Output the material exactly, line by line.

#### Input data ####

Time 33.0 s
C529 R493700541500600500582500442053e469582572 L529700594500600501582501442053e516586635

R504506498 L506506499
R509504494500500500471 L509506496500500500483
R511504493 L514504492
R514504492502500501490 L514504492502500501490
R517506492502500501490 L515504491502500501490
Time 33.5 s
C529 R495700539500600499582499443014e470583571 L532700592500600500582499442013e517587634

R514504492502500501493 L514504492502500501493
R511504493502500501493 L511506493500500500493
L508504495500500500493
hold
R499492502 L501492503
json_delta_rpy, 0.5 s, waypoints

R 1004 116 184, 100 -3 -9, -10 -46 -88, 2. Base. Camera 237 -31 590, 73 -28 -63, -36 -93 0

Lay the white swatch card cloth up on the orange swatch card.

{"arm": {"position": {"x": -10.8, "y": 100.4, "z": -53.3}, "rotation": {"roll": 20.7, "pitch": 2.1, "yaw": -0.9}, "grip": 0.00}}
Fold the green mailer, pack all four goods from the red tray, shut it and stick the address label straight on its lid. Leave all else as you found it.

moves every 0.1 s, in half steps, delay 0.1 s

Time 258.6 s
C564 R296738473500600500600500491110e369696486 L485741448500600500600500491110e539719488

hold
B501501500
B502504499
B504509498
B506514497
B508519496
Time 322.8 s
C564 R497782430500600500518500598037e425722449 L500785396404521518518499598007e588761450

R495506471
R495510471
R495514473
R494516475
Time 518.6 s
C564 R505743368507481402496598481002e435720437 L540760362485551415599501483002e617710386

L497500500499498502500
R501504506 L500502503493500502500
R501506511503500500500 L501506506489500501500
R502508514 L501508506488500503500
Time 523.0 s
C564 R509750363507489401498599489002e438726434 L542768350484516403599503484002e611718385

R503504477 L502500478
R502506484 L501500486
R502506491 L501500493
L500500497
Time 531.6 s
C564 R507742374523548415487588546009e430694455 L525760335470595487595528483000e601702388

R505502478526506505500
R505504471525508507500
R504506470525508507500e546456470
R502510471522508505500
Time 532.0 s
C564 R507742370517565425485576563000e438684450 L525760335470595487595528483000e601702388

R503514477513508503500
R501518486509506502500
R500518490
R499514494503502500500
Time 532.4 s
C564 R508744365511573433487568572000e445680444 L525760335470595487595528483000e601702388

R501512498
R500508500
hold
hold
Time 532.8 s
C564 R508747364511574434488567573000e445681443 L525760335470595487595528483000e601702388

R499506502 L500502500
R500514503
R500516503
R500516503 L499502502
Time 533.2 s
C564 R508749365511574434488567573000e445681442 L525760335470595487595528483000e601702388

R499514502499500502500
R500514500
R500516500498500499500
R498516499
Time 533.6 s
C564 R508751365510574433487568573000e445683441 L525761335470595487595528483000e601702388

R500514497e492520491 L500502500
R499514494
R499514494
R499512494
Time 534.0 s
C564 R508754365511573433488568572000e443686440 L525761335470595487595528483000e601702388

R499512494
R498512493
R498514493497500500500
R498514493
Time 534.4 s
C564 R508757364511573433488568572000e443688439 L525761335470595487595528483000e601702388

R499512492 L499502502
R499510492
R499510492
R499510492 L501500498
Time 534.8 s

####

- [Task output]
Time 33.0 s
C529 R493700541500600500582500442053e469582572 L529700594500600501582501442053e516586635

R504506498 L506506499
R509504494500500500471 L509506496500500500483
R511504493 L514504492
R514504492502500501490 L514504492502500501490
R517506492502500501490 L515504491502500501490
Time 33.5 s
C529 R495700539500600499582499443014e470583571 L532700592500600500582499442013e517587634

R514504492502500501493 L514504492502500501493
R511504493502500501493 L511506493500500500493
L508504495500500500493
hold
R499492502 L501492503
json_delta_rpy, 0.5 s, waypoints

R 1004 116 184, 100 -3 -9, -10 -46 -88, 2. Base. Camera 237 -31 590, 73 -28 -63, -36 -93 0

Lay the white swatch card cloth up on the orange swatch card.

{"arm": {"position": {"x": -10.8, "y": 100.4, "z": -53.3}, "rotation": {"roll": 20.7, "pitch": 2.1, "yaw": -0.9}, "grip": 0.00}}
Fold the green mailer, pack all four goods from the red tray, shut it and stick the address label straight on its lid. Leave all else as you found it.

moves every 0.1 s, in half steps, delay 0.1 s

Time 258.6 s
C564 R296738473500600500600500491110e369696486 L485741448500600500600500491110e539719488

hold
B501501500
B502504499
B504509498
B506514497
B508519496
Time 322.8 s
C564 R497782430500600500518500598037e425722449 L500785396404521518518499598007e588761450

R495506471
R495510471
R495514473
R494516475
Time 518.6 s
C564 R505743368507481402496598481002e435720437 L540760362485551415599501483002e617710386

L497500500499498502500
R501504506 L500502503493500502500
R501506511503500500500 L501506506489500501500
R502508514 L501508506488500503500
Time 523.0 s
C564 R509750363507489401498599489002e438726434 L542768350484516403599503484002e611718385

R503504477 L502500478
R502506484 L501500486
R502506491 L501500493
L500500497
Time 531.6 s
C564 R507742374523548415487588546009e430694455 L525760335470595487595528483000e601702388

R505502478526506505500
R505504471525508507500
R504506470525508507500e546456470
R502510471522508505500
Time 532.0 s
C564 R507742370517565425485576563000e438684450 L525760335470595487595528483000e601702388

R503514477513508503500
R501518486509506502500
R500518490
R499514494503502500500
Time 532.4 s
C564 R508744365511573433487568572000e445680444 L525760335470595487595528483000e601702388

R501512498
R500508500
hold
hold
Time 532.8 s
C564 R508747364511574434488567573000e445681443 L525760335470595487595528483000e601702388

R499506502 L500502500
R500514503
R500516503
R500516503 L499502502
Time 533.2 s
C564 R508749365511574434488567573000e445681442 L525760335470595487595528483000e601702388

R499514502499500502500
R500514500
R500516500498500499500
R498516499
Time 533.6 s
C564 R508751365510574433487568573000e445683441 L525761335470595487595528483000e601702388

R500514497e492520491 L500502500
R499514494
R499514494
R499512494
Time 534.0 s
C564 R508754365511573433488568572000e443686440 L525761335470595487595528483000e601702388

R499512494
R498512493
R498514493497500500500
R498514493
Time 534.4 s
C564 R508757364511573433488568572000e443688439 L525761335470595487595528483000e601702388

R499512492 L499502502
R499510492
R499510492
R499510492 L501500498
Time 534.8 s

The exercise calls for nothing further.